Hutt City Council votes to revert Petone's name back to Pito-one

The suburb of Petone in Wellington's Hutt Valley could be in for a name change to Pito-one.

The Hutt City Council has voted in support of a proposal to return the area to its original name - and it's gone down well with locals.

It was brought to the council by a number of iwi groups, who want to restore the original name of the area. 

"I declare the motion carried," the council chair said, during the vote.

The council is supporting a proposal to rename the suburb of Petone to Pito-one, which was the original name of the area until settlers changed it.

The council wants to correct historic injustices.

"We are in a privileged position as elected mayors to make decisions that will impact future generations," said Hutt City Council Mayor Campbell Barry.

The name Pito-one comes from the local beach, and is a culturally significant site for the local iwi, Te Āti Awa.

Pito-one beach is important to local iwi.
Pito-one beach is important to local iwi. Photo credit: Newshub.

The current Petone is a misspelling and mispronunciation of the original Māori name.

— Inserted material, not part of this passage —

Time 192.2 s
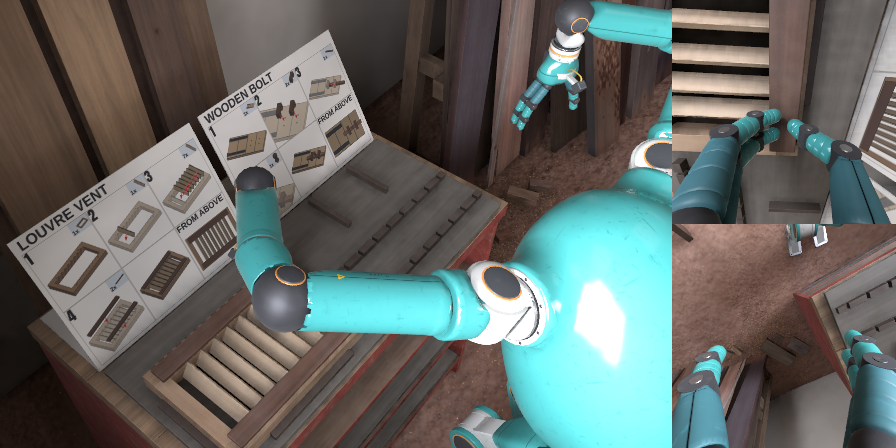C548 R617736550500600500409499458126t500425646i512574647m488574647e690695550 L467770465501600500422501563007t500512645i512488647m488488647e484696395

"The name talks about us as Te Āti Awa when we moved to live around the harbour, and establishing our sense of place," said Liz Mellish, chair of the Palmerston North Māori Reserve Trust.

Mellish is from Te Āti Awa and she's been advocating for the name change for years.

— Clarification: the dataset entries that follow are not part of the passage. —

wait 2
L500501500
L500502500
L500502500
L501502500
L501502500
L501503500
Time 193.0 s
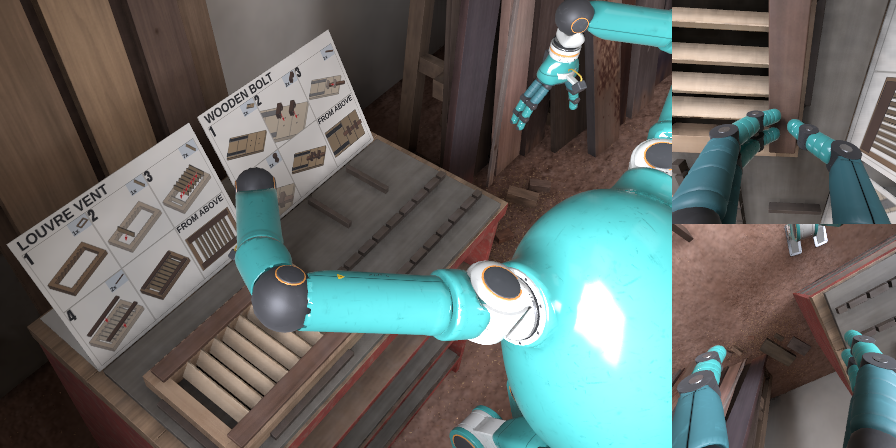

She helped put forward the proposal to the council.

"It's a small step but it enables us to educate our own people who live in the Hutt Valley," she told Newshub.

Liz Mellish (Te Āti Awa) helped take the proposal to restore the name of Pito-one to Council.
Liz Mellish (Te Āti Awa) helped take the proposal to restore the name of Pito-one to Council. Photo credit: Newshub.

And people Newshub spoke to around town supported the change.

"Most towns and cities they're changing to Māori names, so I'm happy with that," said one local woman.

"I think it's always been important to acknowledge Te Ao Māori, especially when it comes to spelling," another told Newshub.

"I think it's pretty cool to be touching back on the Māori culture and the roots," one man said.

Culture and roots that were finally recognised by the council today.

The next step is getting the Geographic Board to do the same.